The paradox is that to get noticed you have to be interesting, however to succeed you need to be interested in your guests.

Wednesday, June 11, 2008

Branding 101:

Karen Klein’s post outlines a key aspect of branding.

“If you have not specified your company's brand, don't spend another dime on marketing until you do. … small companies can also develop potent brands and market them successfully, says Steve Manning, managing director at Igor, a branding and naming firm based in San Francisco.

"A brand creates an image in the mind of the consumer. It says something is different at your firm, something worth more than business as usual. If your firm is a commodity, your customers will choose you solely on the basis of price or getting something for free. If you've got a brand, you're selling a lifestyle and you can sell anything you want," Manning says.”

Sunday, June 8, 2008

There is a space:


"Between stimulus and response there is a space. In that space is our power to choose our response. In our response lies our growth and our freedom." Victor Frankl

Stephen Covey’s book “The Seven Habits of Highly Effective People” was built on the foundation of Victor Frankl’s quote. How this applies to a restaurateur is simple. Black Swans will occur to your business, to you, actually to every aspect of your life. In all that disruption, you have a space between stimulus and response. That space, that power to choose determines the quality of your life and the success of your business.

Saturday, June 7, 2008

In vino, veritas:

I’ll have a bottle of red wine! The NY Times article highlights the anti-aging properties of red wine.

Red wine may be much more potent than was thought in extending human lifespan, researchers say in a new report that is likely to give impetus to the rapidly growing search for longevity drugs.

a mere four, five-ounce glasses of wine “starts getting close” to the amount of resveratrol they found effective”

This is healthy habit I can really appreciate!

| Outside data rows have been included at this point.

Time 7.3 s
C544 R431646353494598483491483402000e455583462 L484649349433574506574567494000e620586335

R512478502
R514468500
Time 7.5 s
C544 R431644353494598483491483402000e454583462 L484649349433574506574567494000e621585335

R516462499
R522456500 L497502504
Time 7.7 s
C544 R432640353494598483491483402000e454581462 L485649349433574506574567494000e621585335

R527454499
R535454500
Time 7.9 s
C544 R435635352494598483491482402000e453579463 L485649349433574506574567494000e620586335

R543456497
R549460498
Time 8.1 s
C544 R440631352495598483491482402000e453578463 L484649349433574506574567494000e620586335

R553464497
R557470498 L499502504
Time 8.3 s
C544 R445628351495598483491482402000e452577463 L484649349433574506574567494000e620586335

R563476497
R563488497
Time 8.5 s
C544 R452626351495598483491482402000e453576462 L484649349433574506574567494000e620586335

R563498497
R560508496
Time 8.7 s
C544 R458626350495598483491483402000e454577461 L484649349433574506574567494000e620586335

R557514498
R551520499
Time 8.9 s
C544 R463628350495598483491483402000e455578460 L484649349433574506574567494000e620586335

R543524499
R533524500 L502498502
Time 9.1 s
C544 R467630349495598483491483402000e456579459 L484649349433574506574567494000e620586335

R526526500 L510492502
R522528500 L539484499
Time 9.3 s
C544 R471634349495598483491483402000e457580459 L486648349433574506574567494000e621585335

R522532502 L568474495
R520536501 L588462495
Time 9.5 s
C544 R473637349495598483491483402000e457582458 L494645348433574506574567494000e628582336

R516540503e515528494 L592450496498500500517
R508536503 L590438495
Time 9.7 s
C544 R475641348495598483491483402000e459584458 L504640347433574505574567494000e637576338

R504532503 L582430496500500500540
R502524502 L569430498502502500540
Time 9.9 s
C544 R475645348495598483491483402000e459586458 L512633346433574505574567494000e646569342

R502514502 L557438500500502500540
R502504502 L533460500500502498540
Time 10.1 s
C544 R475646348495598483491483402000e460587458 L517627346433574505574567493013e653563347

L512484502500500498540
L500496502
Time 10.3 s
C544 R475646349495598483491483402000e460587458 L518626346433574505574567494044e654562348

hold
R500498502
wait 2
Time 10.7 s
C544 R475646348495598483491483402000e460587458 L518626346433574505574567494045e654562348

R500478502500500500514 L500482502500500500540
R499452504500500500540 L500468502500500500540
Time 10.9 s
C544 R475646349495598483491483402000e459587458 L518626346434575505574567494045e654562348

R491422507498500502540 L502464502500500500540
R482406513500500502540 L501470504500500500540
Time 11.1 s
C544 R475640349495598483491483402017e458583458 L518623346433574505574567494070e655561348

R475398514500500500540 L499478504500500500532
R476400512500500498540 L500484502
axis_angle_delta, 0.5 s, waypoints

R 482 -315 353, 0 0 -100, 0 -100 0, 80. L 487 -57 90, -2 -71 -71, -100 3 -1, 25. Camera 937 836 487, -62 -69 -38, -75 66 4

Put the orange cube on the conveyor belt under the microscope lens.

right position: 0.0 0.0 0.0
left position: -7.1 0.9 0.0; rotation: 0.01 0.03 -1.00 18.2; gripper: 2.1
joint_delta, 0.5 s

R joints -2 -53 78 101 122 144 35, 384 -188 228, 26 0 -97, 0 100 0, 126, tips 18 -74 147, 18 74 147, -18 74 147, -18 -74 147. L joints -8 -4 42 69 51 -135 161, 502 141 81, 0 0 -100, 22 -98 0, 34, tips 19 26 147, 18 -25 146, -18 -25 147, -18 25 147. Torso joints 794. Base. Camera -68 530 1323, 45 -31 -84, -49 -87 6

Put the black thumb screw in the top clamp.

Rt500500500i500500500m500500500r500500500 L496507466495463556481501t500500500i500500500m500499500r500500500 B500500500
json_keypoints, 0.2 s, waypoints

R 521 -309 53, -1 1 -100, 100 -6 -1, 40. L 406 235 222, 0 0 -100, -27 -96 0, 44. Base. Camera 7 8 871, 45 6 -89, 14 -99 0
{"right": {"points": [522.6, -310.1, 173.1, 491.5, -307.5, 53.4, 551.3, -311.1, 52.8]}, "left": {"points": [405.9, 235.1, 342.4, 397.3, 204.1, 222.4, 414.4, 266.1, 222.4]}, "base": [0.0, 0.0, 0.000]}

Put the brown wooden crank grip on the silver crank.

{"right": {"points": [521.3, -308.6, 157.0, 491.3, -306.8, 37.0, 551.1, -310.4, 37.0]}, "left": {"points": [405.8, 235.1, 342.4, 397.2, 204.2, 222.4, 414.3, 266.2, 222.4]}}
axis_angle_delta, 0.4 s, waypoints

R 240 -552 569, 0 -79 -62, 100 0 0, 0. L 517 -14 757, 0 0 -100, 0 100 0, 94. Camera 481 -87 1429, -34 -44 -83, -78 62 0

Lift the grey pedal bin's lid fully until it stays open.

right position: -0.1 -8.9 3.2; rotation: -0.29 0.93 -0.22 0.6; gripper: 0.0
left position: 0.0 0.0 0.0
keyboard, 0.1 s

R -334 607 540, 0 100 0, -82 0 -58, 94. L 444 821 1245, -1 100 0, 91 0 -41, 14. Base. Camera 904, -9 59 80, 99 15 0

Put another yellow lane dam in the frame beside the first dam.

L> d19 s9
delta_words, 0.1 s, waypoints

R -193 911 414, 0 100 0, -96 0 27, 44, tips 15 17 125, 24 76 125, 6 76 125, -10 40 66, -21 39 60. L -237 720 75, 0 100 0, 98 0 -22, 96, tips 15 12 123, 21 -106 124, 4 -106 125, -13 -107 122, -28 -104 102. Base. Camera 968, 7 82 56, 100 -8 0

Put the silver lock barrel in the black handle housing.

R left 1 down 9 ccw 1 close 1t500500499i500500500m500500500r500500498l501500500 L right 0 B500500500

I’ll have another bottle of red wine!

Friday, June 6, 2008

The need for speed:


Brian Tracy highlights speed as differentiator and as a business opportunity. ( think McDonalds, Dominos Pizza and Jimmy Johns) Americans love quickservice, and the entire industry has been created because we want things faster. Look around your restaurant, is there something that you can deliver faster and would that give you an advantage over your competitor?

Keys to a successful business lunch:

John Mariani’s post offers tips on using the resource of a restaurant to close a business deal.

“The key to any successful business transaction is to do your homework,” he says. “You want no surprises. I would never go to a restaurant without knowing the layout, which tables are available and which are saved for regulars. My advice is to become a regular at two or three restaurants.”

The key to remember is that a restaurant is not a place where people go to eat, it is a place where people go to solve a problem they have. Solve problems for your clients and you will never go hungry!

Tuesday, June 3, 2008

Stairway to Heaven

David Armano has a visual to help explain customer advocacy:

Sunday, June 1, 2008

Innovate and provide value:

Jerry Hirsch’s interview with Starbucks CEO offers this nugget on how to navigate through lower traffic counts.


We have to be ultrasensitive to providing value for our customers. And 50 million customers a week are coming through Starbucks stores.

We have to innovate and provide more value to the customer, but the customer comes into Starbucks not only for coffee, [but also] the sense of community, the sense of humanity in our stores. We really have become this third place between home and work. We have managed through different downturns in the economy before, and we will again.